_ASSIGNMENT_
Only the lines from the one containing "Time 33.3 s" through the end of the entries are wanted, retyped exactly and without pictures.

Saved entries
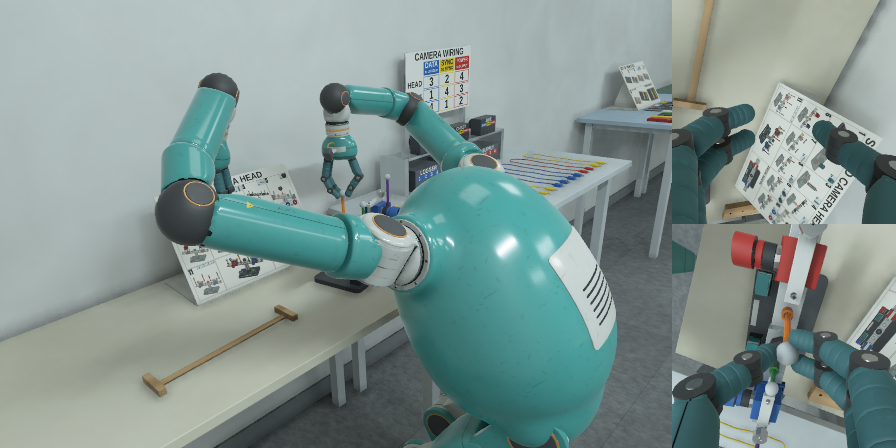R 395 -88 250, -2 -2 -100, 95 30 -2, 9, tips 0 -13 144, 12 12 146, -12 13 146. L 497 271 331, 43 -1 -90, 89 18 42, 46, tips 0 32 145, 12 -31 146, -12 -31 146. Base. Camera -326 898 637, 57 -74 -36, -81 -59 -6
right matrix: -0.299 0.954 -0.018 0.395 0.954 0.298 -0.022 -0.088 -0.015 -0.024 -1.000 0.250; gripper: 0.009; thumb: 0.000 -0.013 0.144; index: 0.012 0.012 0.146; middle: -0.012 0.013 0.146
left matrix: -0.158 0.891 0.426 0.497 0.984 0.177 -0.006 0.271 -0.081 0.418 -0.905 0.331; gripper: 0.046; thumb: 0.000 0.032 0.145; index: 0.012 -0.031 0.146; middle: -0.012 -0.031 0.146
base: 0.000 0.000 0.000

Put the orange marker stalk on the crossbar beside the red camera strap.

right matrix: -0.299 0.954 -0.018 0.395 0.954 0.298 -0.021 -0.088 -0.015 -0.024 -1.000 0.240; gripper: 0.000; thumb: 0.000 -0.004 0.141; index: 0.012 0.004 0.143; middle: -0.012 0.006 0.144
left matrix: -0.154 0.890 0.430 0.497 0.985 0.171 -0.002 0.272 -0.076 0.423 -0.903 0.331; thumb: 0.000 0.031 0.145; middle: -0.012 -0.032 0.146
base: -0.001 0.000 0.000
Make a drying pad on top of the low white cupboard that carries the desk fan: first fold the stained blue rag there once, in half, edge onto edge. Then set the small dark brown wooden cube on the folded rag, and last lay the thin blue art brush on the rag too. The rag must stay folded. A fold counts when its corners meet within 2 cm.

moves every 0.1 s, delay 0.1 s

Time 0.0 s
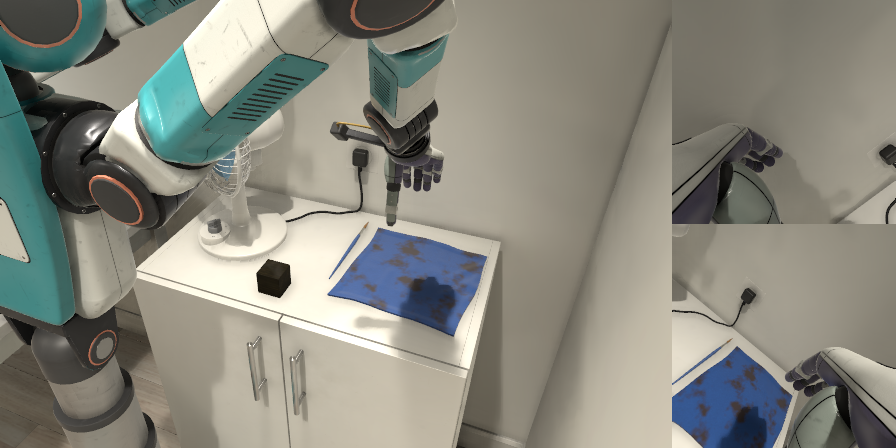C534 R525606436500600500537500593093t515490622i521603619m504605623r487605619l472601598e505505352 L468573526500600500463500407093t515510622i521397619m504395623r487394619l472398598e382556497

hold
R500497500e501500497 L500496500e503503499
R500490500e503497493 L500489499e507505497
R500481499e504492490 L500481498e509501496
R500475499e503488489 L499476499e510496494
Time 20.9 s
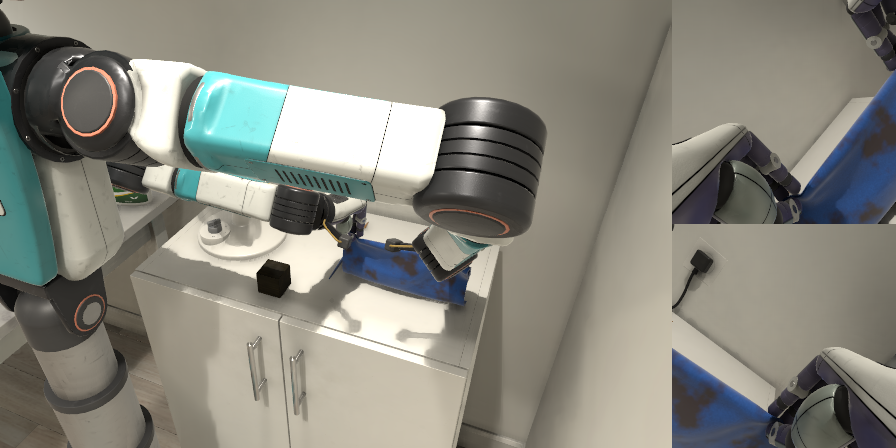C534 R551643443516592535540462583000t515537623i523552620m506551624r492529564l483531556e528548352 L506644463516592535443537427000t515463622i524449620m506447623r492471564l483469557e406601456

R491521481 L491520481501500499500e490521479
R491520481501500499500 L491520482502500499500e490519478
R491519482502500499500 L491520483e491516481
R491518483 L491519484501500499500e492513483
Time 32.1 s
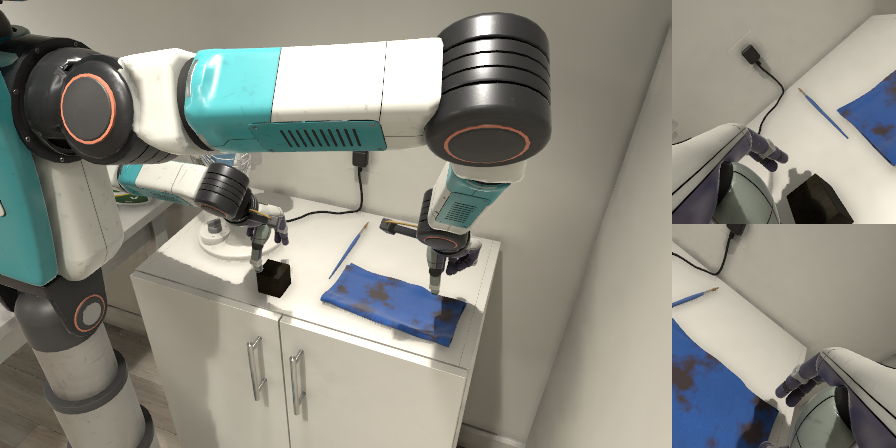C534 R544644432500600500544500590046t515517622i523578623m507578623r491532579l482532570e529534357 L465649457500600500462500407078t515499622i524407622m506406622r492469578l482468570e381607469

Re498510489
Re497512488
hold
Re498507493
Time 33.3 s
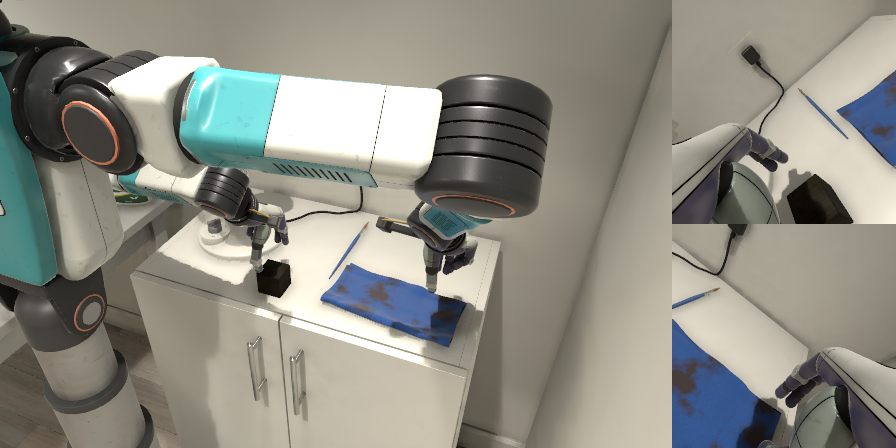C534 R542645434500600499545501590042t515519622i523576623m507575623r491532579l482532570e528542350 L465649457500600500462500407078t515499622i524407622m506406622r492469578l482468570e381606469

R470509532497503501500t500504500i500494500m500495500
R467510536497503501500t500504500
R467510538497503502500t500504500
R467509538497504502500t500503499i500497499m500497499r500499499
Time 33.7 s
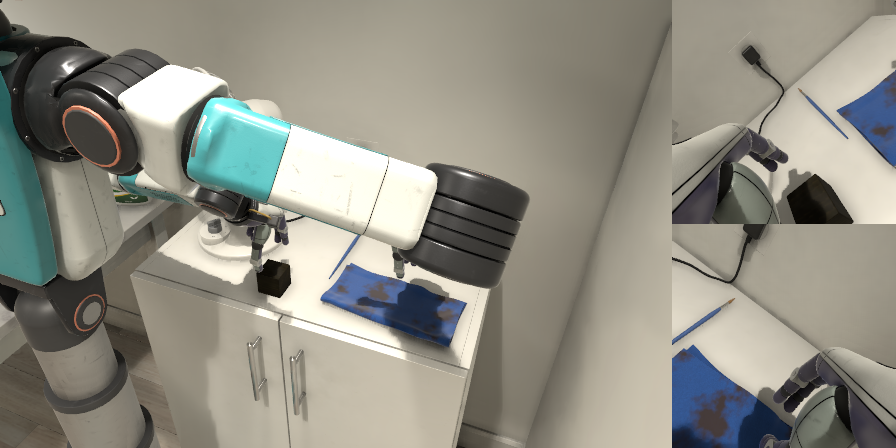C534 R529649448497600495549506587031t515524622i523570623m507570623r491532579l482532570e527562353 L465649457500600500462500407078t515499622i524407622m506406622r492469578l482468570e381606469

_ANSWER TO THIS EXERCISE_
Time 33.3 s
C534 R542645434500600499545501590042t515519622i523576623m507575623r491532579l482532570e528542350 L465649457500600500462500407078t515499622i524407622m506406622r492469578l482468570e381606469

R470509532497503501500t500504500i500494500m500495500
R467510536497503501500t500504500
R467510538497503502500t500504500
R467509538497504502500t500503499i500497499m500497499r500499499
Time 33.7 s
C534 R529649448497600495549506587031t515524622i523570623m507570623r491532579l482532570e527562353 L465649457500600500462500407078t515499622i524407622m506406622r492469578l482468570e381606469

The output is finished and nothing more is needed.